Xiaoying appeared as the protagonist in the film. When she found that there was a great contrast between the good wishes of adults and reality, her innocent and kind young mind became more and more fragile. The endless tragic cycle in the film is even more eye-catching and thought-provoking, which is also the key to the film's richness.
But this is not entirely true, because the "old things in the south of the city" we saw in the film can't be the original. She bears the brand of Xiaoying's childhood, but it is more the "south of the city" imagined by Wu or Lin, a lingering fragrance in their memory, and an old wine fermented in the depths of their emotions, so they moistened and nurtured that "south of the city" with their own hearts.
The "short stories of great times" described by them are no longer remembered with painful remorse, but with an open-minded and calm mind. Therefore, many details of life in the film are full of a deep attachment, and they all retain a rare warmth: like school bells and children's songs, as well as pulley wells, waterwheels, dogs sticking their tongues in the hot sun and quiet cicada-singing alleys ... After their artistic rendering and sublimation, they come alive.
When we unconsciously complete our respective destinies with the characters in the film, you will be pleasantly surprised to find that, with "one"
south of the old
Old Things in the South of the City is an autobiographical work by Lin, a famous female writer. It is a novel set in her life from the age of seven to thirteen, and it is also her masterpiece. It describes a warm and happy Eiko family who lived in a quadrangle in the south of Beijing in the 1920s. Through the childish eyes of the protagonist Eiko, the joys and sorrows of the adult world are shown to the world. There is an unspeakable innocence, but it tells the complicated feelings of the world. Old Stories in the South of the City was selected as "Top 100 China Novels in the 20th Century" by Asia Weekly. It was put on the screen in the 1980s and won many awards such as "Golden Rooster Award for Chinese Movies", which touched a generation. Full of nostalgic tone, it expresses its multi-level emotional color in a natural and seamless way. Everything in the book is so orderly. Slow flowing water, slow camel team, slowly passing crowd, slowly passing years ... The perfect combination of scenery, events, people, things and feelings is like an elegant and implicit poem. More than half a century ago, the little girl Lin followed her parents across the ocean from Taiwan Province Province to Beijing and lived in an alley in the south of Beijing. The battlements in the ancient capital Beijing, camel bells in the sunset, back streets and alleys in downtown areas … all these make Eiko feel novel and fascinated. The crazy woman in front of the guild hall, covered in striped little female companions, thieves haunting in weeds, Ma Song, the wet nurse who accompanied her day and night, and her loving father who was addicted to dying underground ... all played, laughed and lived with Eiko, and their voices and smiles were still there, but they all quietly left. Why is the world so miserable? The unreasonable Eiko pondered for a long time but could not understand.

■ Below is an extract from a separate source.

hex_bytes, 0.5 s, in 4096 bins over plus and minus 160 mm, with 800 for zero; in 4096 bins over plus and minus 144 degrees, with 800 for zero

After more than 50 years, wanderers in Beijing are still obsessed with all this. That faint sadness, that heavy lovesickness, was deeply imprinted in her childhood memory and never faded, which deeply touched me.

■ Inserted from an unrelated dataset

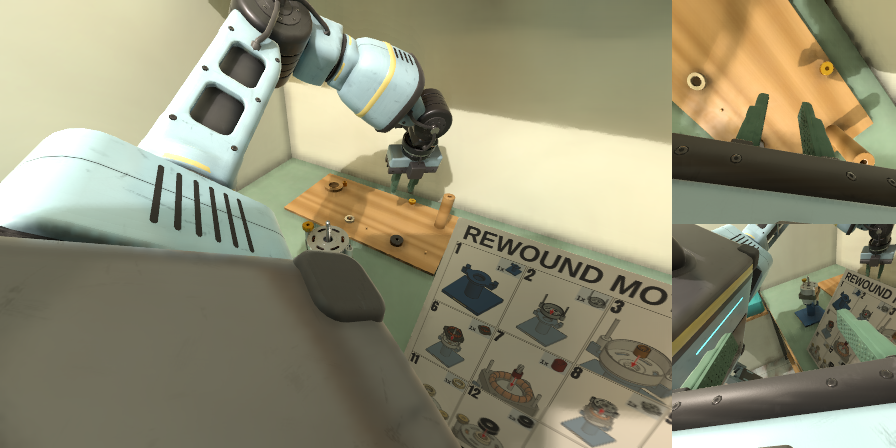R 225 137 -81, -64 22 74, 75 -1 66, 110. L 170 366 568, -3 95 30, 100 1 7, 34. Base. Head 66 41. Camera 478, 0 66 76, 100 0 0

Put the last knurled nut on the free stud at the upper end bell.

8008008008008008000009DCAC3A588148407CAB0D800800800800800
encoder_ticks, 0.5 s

Reading "Old Things in the South of the City" makes my heart a little warm, because I rarely see such exquisite things, because she does not deliberately express anything, but calmly depicts old Beijing in the eyes of a child scene by scene, just like living and talking about herself. So relaxed and gentle, so pure and indifferent, so long-lasting, so full of human fireworks, but without any pursuit of fame and fortune.